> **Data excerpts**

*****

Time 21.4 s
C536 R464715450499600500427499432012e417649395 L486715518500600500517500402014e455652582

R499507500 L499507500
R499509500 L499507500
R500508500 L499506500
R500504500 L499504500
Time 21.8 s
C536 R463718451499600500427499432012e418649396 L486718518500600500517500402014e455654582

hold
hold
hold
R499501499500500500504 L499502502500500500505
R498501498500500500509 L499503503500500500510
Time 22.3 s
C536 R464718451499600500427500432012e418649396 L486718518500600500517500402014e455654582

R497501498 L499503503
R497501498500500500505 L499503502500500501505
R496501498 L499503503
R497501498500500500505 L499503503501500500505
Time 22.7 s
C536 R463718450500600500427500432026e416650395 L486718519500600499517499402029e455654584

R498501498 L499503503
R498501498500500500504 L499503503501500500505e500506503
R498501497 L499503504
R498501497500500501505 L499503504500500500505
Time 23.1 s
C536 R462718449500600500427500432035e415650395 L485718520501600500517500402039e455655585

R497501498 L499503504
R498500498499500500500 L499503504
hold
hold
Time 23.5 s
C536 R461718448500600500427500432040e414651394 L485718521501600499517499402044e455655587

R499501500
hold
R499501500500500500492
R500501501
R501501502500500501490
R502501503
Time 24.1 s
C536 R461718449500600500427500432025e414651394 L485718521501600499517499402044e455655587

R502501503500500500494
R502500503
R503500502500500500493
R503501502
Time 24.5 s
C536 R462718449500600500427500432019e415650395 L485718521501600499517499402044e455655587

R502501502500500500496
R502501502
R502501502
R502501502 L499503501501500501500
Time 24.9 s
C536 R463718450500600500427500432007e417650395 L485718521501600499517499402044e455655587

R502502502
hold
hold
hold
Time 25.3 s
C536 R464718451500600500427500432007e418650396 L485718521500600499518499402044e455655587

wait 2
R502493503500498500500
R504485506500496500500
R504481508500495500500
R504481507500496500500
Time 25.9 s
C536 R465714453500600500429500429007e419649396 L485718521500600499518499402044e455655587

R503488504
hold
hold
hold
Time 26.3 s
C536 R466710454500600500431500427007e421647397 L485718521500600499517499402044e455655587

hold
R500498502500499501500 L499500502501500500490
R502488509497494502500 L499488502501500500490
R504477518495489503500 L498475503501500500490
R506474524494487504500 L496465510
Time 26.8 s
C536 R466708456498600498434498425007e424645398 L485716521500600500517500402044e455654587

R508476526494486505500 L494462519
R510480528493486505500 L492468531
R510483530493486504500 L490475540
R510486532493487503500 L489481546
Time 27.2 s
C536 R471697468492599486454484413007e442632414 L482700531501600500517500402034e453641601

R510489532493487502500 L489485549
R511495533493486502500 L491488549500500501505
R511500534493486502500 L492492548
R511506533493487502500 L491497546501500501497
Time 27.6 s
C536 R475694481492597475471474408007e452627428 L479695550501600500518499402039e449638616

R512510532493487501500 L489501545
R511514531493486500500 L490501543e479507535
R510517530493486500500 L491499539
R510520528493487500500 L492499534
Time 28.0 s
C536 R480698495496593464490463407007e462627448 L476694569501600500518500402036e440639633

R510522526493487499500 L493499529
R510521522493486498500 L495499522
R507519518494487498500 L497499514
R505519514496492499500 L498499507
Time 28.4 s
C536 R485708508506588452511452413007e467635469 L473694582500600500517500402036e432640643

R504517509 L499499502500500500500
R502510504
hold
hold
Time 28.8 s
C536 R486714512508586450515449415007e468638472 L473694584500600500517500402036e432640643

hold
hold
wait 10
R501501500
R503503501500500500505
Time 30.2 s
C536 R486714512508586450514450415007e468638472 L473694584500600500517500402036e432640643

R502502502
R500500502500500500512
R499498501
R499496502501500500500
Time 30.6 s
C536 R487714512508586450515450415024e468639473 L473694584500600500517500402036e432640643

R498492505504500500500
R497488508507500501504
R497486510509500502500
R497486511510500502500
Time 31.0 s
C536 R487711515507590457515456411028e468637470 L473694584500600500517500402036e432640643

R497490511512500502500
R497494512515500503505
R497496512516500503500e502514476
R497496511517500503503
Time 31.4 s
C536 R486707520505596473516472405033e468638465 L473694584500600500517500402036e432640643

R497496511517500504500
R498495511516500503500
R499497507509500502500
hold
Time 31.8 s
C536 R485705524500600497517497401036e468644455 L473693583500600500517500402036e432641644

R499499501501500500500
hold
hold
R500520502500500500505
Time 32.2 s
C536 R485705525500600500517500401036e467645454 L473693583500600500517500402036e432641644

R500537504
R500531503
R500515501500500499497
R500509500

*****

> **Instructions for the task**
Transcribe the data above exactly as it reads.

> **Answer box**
Time 21.4 s
C536 R464715450499600500427499432012e417649395 L486715518500600500517500402014e455652582

R499507500 L499507500
R499509500 L499507500
R500508500 L499506500
R500504500 L499504500
Time 21.8 s
C536 R463718451499600500427499432012e418649396 L486718518500600500517500402014e455654582

hold
hold
hold
R499501499500500500504 L499502502500500500505
R498501498500500500509 L499503503500500500510
Time 22.3 s
C536 R464718451499600500427500432012e418649396 L486718518500600500517500402014e455654582

R497501498 L499503503
R497501498500500500505 L499503502500500501505
R496501498 L499503503
R497501498500500500505 L499503503501500500505
Time 22.7 s
C536 R463718450500600500427500432026e416650395 L486718519500600499517499402029e455654584

R498501498 L499503503
R498501498500500500504 L499503503501500500505e500506503
R498501497 L499503504
R498501497500500501505 L499503504500500500505
Time 23.1 s
C536 R462718449500600500427500432035e415650395 L485718520501600500517500402039e455655585

R497501498 L499503504
R498500498499500500500 L499503504
hold
hold
Time 23.5 s
C536 R461718448500600500427500432040e414651394 L485718521501600499517499402044e455655587

R499501500
hold
R499501500500500500492
R500501501
R501501502500500501490
R502501503
Time 24.1 s
C536 R461718449500600500427500432025e414651394 L485718521501600499517499402044e455655587

R502501503500500500494
R502500503
R503500502500500500493
R503501502
Time 24.5 s
C536 R462718449500600500427500432019e415650395 L485718521501600499517499402044e455655587

R502501502500500500496
R502501502
R502501502
R502501502 L499503501501500501500
Time 24.9 s
C536 R463718450500600500427500432007e417650395 L485718521501600499517499402044e455655587

R502502502
hold
hold
hold
Time 25.3 s
C536 R464718451500600500427500432007e418650396 L485718521500600499518499402044e455655587

wait 2
R502493503500498500500
R504485506500496500500
R504481508500495500500
R504481507500496500500
Time 25.9 s
C536 R465714453500600500429500429007e419649396 L485718521500600499518499402044e455655587

R503488504
hold
hold
hold
Time 26.3 s
C536 R466710454500600500431500427007e421647397 L485718521500600499517499402044e455655587

hold
R500498502500499501500 L499500502501500500490
R502488509497494502500 L499488502501500500490
R504477518495489503500 L498475503501500500490
R506474524494487504500 L496465510
Time 26.8 s
C536 R466708456498600498434498425007e424645398 L485716521500600500517500402044e455654587

R508476526494486505500 L494462519
R510480528493486505500 L492468531
R510483530493486504500 L490475540
R510486532493487503500 L489481546
Time 27.2 s
C536 R471697468492599486454484413007e442632414 L482700531501600500517500402034e453641601

R510489532493487502500 L489485549
R511495533493486502500 L491488549500500501505
R511500534493486502500 L492492548
R511506533493487502500 L491497546501500501497
Time 27.6 s
C536 R475694481492597475471474408007e452627428 L479695550501600500518499402039e449638616

R512510532493487501500 L489501545
R511514531493486500500 L490501543e479507535
R510517530493486500500 L491499539
R510520528493487500500 L492499534
Time 28.0 s
C536 R480698495496593464490463407007e462627448 L476694569501600500518500402036e440639633

R510522526493487499500 L493499529
R510521522493486498500 L495499522
R507519518494487498500 L497499514
R505519514496492499500 L498499507
Time 28.4 s
C536 R485708508506588452511452413007e467635469 L473694582500600500517500402036e432640643

R504517509 L499499502500500500500
R502510504
hold
hold
Time 28.8 s
C536 R486714512508586450515449415007e468638472 L473694584500600500517500402036e432640643

hold
hold
wait 10
R501501500
R503503501500500500505
Time 30.2 s
C536 R486714512508586450514450415007e468638472 L473694584500600500517500402036e432640643

R502502502
R500500502500500500512
R499498501
R499496502501500500500
Time 30.6 s
C536 R487714512508586450515450415024e468639473 L473694584500600500517500402036e432640643

R498492505504500500500
R497488508507500501504
R497486510509500502500
R497486511510500502500
Time 31.0 s
C536 R487711515507590457515456411028e468637470 L473694584500600500517500402036e432640643

R497490511512500502500
R497494512515500503505
R497496512516500503500e502514476
R497496511517500503503
Time 31.4 s
C536 R486707520505596473516472405033e468638465 L473694584500600500517500402036e432640643

R497496511517500504500
R498495511516500503500
R499497507509500502500
hold
Time 31.8 s
C536 R485705524500600497517497401036e468644455 L473693583500600500517500402036e432641644

R499499501501500500500
hold
hold
R500520502500500500505
Time 32.2 s
C536 R485705525500600500517500401036e467645454 L473693583500600500517500402036e432641644

R500537504
R500531503
R500515501500500499497
R500509500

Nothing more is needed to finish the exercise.